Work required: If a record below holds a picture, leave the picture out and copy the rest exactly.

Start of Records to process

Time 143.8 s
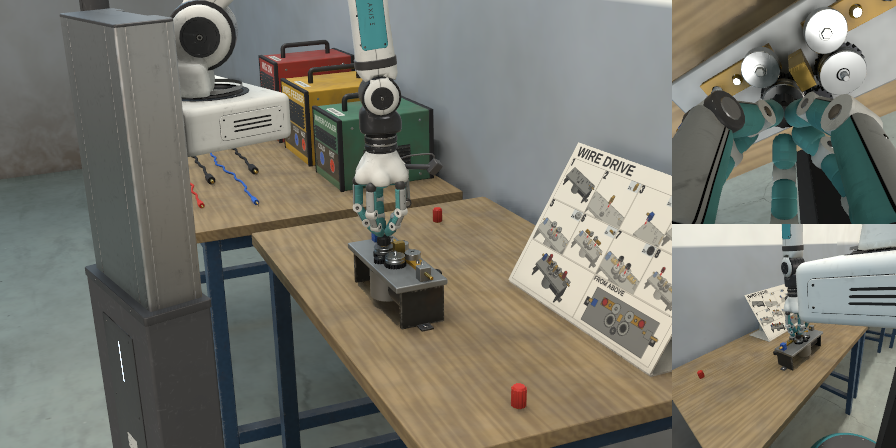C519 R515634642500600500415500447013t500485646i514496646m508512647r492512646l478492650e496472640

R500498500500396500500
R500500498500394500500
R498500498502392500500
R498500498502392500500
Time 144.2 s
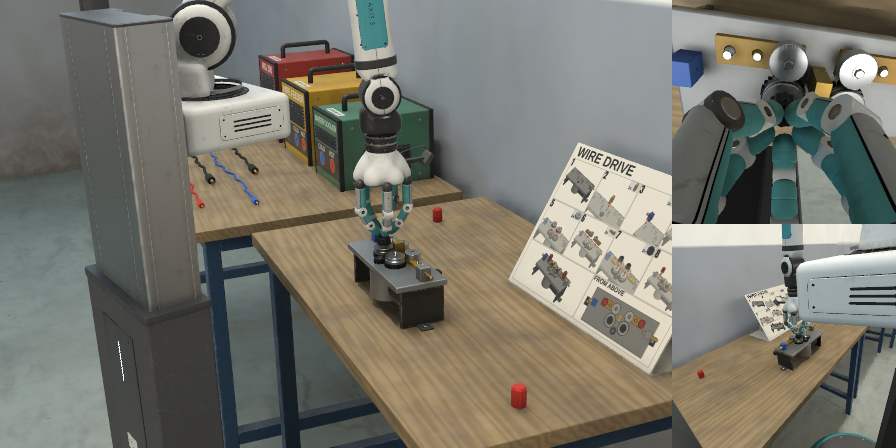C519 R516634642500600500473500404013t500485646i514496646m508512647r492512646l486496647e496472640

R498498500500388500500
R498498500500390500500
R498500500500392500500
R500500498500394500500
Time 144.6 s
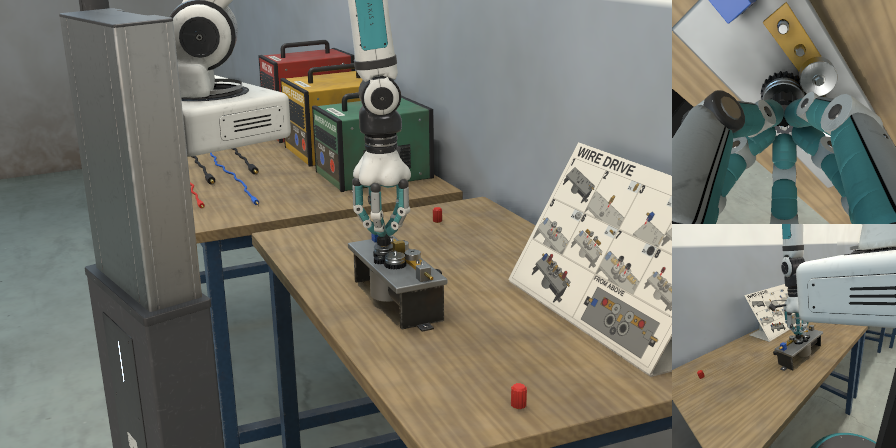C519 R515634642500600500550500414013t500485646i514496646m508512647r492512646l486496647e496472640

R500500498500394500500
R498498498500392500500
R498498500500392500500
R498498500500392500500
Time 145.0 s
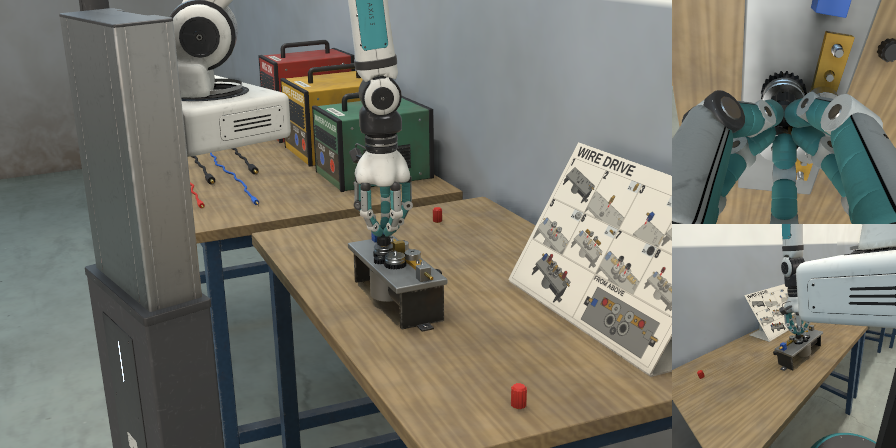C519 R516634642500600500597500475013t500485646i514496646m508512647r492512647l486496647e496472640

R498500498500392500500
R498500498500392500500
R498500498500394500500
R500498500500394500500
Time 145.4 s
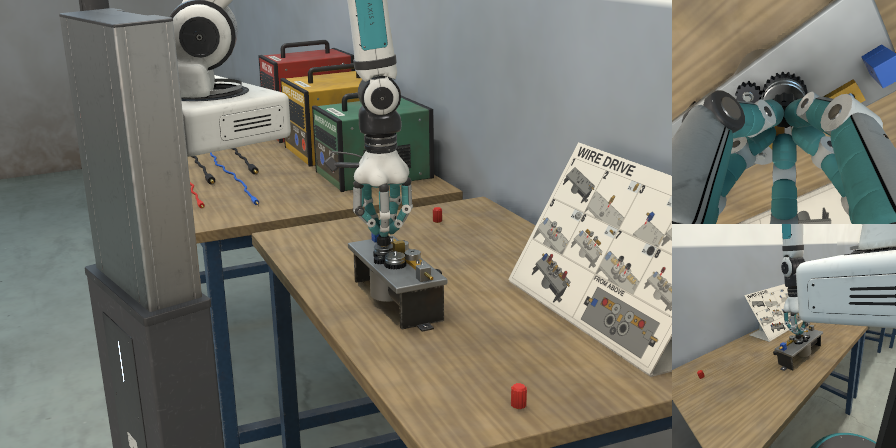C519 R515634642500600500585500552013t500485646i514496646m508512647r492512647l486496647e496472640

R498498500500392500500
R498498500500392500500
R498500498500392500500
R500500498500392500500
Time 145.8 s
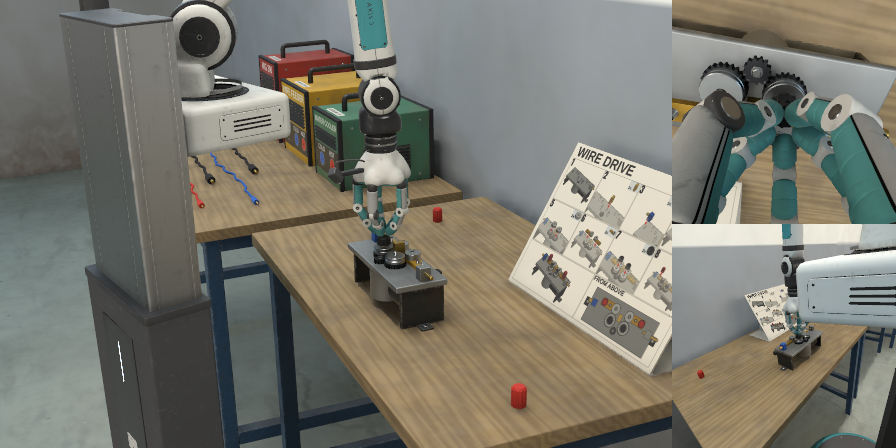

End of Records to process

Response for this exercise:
Time 143.8 s
C519 R515634642500600500415500447013t500485646i514496646m508512647r492512646l478492650e496472640

R500498500500396500500
R500500498500394500500
R498500498502392500500
R498500498502392500500
Time 144.2 s
C519 R516634642500600500473500404013t500485646i514496646m508512647r492512646l486496647e496472640

R498498500500388500500
R498498500500390500500
R498500500500392500500
R500500498500394500500
Time 144.6 s
C519 R515634642500600500550500414013t500485646i514496646m508512647r492512646l486496647e496472640

R500500498500394500500
R498498498500392500500
R498498500500392500500
R498498500500392500500
Time 145.0 s
C519 R516634642500600500597500475013t500485646i514496646m508512647r492512647l486496647e496472640

R498500498500392500500
R498500498500392500500
R498500498500394500500
R500498500500394500500
Time 145.4 s
C519 R515634642500600500585500552013t500485646i514496646m508512647r492512647l486496647e496472640

R498498500500392500500
R498498500500392500500
R498500498500392500500
R500500498500392500500
Time 145.8 s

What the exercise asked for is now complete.